Want to extend your life expectancy?

“That was fun,” I said to Dan as we drove home. “And part of the fun is our crew, isn’t it?” He agreed.

 

Our Family Kitchen crew

Dan and I are on a team that filled more than 200 take-out boxes with hot meals last evening. Family Kitchen is a non-profit in town that provides daily meals for the homeless and disadvantaged in our community.

 

Photo: Family Kitchen website

The volunteer work at Family Kitchen is enjoyable. But the social aspect—the conversation and laughter and catching up with each other—makes it even more fun.

Over the past couple of decades, a growing stack of evidence has shown that social behavior—including helping others—improves our mental and physical health and extends life expectancy. 

This quote, by husband-and-wife journalists Nicholas Kristoff and Sheryl WuDunn, is from their book, A Path Appears. The couple writes about their on-the-ground interviews in third world countries to assess needs and suggest best practices for assisting. (Sometimes our best intentions can cause more harm than good, depending on the cultural norms.) 

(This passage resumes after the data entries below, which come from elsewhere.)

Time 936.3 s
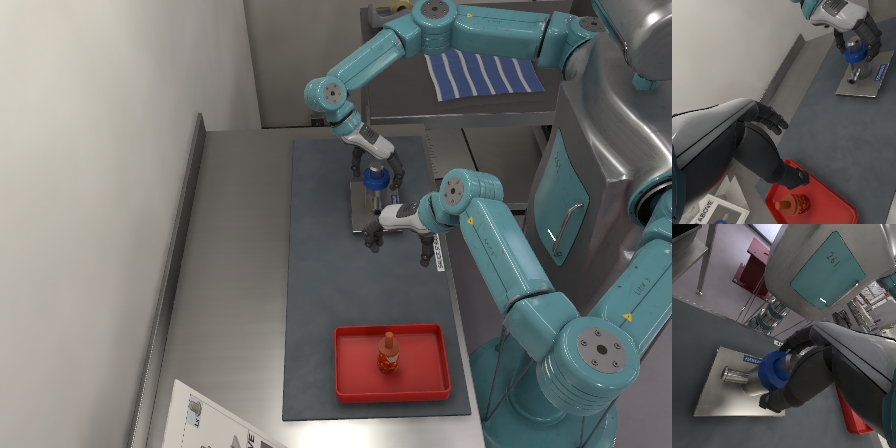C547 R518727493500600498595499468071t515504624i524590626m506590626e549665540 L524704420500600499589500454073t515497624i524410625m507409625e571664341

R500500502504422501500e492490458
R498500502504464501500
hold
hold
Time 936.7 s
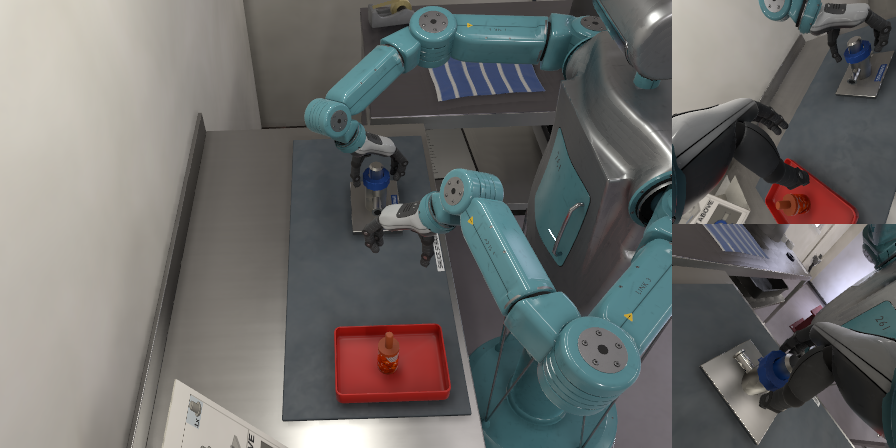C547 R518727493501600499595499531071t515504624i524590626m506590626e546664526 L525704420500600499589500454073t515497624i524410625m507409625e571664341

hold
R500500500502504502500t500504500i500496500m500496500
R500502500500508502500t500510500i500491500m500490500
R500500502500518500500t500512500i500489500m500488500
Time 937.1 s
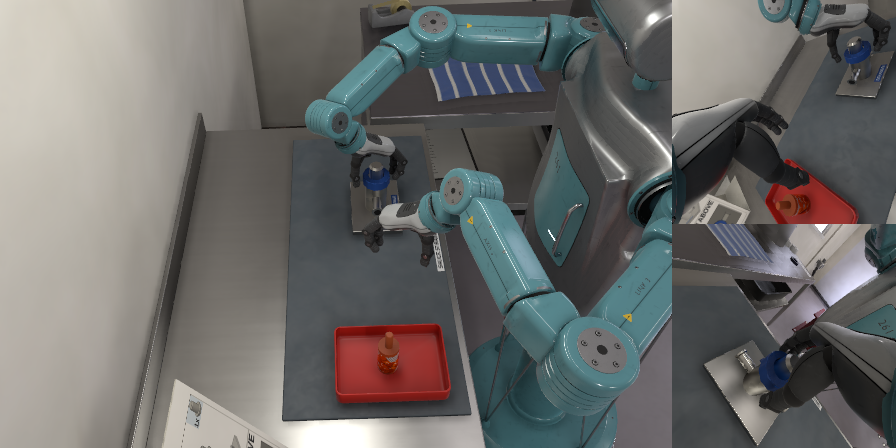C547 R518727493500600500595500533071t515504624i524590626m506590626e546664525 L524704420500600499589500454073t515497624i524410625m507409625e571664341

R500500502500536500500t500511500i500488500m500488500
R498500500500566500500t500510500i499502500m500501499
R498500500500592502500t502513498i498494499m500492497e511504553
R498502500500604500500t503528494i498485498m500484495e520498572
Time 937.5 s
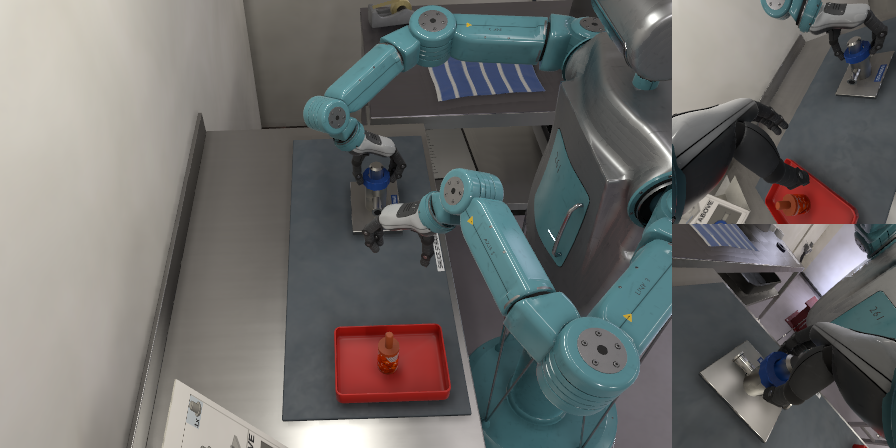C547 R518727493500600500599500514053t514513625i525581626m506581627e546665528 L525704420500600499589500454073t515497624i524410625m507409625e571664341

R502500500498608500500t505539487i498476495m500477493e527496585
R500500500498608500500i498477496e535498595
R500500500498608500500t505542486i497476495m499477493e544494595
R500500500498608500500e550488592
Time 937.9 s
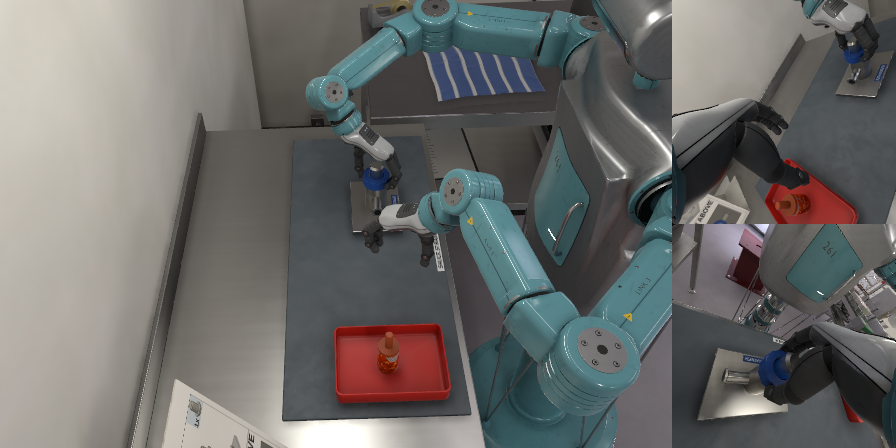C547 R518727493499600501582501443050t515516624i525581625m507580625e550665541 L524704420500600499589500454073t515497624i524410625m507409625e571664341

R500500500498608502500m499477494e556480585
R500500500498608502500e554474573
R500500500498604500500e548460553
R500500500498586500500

Looking for ways to serve was one of the things that bolstered my first husband and me during his cancer years. Giving back and finding meaning gave us courage as we grieved the relentlessness of this disease.

For several weeks after Dan’s wife died of cancer, all he wanted to do was hunker down at home—go nowhere, do nothing, see no one. 

But the men from his church called and said, in essence, “You’re coming with us. We’re going to do some renovations on Shepherd’s House for homeless women. We need you for an electrical project at Ochoco Family Conference Center. You and I are going to Mexico to deliver textbooks and assist the locals.” Turns out, this was part of his healing process.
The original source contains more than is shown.